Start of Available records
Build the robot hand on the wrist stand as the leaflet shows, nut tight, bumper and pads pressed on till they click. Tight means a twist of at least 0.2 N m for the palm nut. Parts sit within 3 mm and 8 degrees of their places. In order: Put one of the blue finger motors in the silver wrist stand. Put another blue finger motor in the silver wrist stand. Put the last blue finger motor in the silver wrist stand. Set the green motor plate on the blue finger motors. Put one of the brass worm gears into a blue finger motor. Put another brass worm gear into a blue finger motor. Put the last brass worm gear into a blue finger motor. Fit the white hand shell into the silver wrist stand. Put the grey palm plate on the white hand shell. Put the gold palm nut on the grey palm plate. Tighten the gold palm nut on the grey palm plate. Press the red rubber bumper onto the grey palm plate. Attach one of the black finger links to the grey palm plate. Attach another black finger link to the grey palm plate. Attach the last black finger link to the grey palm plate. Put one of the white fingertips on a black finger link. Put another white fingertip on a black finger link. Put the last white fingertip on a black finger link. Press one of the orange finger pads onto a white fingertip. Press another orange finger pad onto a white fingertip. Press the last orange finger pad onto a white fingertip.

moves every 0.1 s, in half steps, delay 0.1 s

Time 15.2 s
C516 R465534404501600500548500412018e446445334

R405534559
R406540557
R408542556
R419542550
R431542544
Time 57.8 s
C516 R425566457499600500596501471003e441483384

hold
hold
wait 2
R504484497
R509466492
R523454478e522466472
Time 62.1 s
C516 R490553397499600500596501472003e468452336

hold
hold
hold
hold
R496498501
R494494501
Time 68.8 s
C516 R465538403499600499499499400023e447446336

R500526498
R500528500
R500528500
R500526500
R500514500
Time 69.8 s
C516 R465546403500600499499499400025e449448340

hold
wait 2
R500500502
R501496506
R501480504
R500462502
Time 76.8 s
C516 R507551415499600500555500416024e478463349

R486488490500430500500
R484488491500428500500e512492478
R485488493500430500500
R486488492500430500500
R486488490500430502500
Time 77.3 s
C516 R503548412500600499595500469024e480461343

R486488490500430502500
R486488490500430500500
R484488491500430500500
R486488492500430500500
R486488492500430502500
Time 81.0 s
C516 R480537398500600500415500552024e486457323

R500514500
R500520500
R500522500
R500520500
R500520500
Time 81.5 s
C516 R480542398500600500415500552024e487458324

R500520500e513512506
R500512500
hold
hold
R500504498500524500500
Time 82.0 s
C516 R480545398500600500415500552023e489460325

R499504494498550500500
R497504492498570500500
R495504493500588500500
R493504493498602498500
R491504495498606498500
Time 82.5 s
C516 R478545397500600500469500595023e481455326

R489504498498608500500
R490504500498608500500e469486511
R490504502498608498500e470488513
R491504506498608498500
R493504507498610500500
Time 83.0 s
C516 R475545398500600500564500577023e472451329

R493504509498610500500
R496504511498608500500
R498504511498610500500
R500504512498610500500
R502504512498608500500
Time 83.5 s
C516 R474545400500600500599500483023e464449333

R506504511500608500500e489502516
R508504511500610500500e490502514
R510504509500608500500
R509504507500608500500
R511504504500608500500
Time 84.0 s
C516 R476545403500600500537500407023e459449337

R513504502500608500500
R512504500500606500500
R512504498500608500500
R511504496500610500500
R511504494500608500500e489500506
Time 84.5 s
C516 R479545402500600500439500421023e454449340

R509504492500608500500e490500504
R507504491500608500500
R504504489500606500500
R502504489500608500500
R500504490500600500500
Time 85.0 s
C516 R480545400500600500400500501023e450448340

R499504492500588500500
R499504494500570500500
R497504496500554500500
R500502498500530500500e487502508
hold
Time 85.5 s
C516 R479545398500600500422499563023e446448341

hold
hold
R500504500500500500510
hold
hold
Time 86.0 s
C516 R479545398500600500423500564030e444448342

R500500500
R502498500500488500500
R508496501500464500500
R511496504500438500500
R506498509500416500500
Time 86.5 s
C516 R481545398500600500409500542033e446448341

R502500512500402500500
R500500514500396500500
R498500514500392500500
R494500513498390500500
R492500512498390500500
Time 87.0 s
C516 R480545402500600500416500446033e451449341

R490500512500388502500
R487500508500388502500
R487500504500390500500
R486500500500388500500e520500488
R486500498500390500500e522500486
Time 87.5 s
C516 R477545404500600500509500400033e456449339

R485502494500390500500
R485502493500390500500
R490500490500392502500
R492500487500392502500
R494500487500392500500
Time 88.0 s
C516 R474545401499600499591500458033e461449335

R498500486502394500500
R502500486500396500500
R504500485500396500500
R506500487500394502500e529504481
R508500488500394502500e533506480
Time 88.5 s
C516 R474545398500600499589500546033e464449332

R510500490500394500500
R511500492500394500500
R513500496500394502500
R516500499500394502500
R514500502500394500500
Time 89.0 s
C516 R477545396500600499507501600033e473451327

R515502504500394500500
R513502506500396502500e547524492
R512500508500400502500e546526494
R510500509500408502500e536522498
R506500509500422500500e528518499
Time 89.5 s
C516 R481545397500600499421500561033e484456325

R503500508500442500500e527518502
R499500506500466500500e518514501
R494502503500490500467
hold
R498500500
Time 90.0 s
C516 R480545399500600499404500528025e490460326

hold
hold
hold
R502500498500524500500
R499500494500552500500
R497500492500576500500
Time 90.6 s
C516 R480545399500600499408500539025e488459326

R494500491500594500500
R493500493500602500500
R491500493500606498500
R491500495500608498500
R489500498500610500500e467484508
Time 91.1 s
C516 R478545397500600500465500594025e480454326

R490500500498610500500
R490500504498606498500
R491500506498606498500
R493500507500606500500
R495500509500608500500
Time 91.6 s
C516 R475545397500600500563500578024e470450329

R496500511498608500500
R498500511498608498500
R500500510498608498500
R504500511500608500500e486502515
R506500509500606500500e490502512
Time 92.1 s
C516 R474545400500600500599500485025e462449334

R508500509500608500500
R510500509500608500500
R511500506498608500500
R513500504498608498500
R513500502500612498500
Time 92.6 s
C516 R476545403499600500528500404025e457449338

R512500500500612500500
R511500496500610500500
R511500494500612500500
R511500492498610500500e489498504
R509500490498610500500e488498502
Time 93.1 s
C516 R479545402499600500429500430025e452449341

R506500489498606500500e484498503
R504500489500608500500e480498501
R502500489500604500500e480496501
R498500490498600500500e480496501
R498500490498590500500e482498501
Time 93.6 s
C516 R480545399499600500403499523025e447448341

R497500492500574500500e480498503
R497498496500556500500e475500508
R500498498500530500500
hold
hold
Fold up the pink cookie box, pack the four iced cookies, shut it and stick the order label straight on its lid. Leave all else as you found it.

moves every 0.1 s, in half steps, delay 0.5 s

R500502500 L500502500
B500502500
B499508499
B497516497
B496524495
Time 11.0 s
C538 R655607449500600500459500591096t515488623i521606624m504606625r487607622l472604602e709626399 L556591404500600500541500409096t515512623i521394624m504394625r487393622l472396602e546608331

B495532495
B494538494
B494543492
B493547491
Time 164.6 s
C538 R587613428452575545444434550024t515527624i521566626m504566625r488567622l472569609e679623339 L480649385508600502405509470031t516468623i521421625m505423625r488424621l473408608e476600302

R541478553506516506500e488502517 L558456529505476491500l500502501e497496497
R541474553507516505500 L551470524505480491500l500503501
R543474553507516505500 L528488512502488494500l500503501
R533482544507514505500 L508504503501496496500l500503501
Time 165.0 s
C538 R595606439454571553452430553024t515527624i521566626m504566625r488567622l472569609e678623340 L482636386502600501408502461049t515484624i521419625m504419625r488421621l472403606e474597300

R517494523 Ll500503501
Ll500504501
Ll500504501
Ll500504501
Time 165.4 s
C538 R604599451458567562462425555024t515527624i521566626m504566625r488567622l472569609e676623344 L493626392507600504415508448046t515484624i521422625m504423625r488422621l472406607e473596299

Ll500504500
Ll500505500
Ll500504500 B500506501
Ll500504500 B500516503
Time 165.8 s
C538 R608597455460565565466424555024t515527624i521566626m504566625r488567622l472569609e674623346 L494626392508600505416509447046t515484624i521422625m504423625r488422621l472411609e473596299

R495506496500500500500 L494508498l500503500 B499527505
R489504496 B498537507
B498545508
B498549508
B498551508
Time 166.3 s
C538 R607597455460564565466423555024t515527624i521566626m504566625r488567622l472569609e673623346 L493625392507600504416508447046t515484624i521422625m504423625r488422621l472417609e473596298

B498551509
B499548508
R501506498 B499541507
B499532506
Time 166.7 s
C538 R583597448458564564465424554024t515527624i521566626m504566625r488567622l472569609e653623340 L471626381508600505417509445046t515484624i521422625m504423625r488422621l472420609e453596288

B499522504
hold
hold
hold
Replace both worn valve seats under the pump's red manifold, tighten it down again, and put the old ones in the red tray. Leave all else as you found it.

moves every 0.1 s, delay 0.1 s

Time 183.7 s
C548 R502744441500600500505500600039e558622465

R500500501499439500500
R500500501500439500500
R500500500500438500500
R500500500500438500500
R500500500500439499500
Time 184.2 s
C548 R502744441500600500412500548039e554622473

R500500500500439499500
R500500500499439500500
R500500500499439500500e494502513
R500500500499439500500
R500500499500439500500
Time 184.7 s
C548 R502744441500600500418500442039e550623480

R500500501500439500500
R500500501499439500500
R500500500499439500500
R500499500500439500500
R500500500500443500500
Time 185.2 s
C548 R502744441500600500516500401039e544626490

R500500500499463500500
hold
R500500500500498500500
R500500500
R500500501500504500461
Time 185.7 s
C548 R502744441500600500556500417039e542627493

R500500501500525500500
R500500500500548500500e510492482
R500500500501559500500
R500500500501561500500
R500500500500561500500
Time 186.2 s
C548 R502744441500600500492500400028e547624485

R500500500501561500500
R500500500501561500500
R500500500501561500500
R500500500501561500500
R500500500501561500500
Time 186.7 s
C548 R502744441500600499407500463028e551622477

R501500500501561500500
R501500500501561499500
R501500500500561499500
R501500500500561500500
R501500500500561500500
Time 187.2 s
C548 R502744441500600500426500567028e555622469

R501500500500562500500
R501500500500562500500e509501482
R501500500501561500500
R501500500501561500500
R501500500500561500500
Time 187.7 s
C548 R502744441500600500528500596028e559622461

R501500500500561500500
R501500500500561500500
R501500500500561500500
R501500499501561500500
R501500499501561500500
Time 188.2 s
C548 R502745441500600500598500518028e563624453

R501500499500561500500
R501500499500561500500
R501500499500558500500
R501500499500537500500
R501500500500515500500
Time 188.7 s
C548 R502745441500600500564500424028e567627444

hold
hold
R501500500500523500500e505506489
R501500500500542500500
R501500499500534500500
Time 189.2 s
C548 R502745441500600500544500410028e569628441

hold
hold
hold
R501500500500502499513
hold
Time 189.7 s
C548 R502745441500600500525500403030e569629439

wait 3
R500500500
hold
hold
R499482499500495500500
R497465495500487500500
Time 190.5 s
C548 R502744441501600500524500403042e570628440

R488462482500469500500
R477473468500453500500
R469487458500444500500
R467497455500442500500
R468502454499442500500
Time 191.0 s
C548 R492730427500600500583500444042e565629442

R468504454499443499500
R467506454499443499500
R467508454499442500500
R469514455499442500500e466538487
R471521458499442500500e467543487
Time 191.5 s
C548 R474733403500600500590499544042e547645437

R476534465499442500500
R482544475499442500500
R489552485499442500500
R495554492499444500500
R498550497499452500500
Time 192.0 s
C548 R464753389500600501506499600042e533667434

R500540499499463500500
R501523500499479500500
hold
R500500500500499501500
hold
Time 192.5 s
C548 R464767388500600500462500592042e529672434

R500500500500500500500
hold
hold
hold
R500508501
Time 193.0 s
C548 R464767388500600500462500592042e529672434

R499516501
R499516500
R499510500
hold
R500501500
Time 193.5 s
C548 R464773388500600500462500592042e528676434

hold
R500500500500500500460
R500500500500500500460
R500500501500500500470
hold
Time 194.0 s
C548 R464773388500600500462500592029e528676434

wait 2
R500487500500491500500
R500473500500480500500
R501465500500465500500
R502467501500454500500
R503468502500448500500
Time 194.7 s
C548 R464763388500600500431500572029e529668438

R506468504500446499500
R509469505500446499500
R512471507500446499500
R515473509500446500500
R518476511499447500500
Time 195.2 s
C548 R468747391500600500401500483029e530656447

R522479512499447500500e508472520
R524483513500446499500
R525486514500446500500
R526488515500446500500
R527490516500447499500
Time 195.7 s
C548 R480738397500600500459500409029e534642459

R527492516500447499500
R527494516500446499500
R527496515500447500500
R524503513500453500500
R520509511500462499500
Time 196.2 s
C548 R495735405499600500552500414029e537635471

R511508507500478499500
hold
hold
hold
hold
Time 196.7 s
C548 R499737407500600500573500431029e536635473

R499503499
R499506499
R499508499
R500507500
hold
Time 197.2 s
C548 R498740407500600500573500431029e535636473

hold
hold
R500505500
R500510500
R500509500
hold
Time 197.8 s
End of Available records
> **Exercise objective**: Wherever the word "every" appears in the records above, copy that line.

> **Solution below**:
moves every 0.1 s, in half steps, delay 0.1 s
moves every 0.1 s, in half steps, delay 0.5 s
moves every 0.1 s, delay 0.1 s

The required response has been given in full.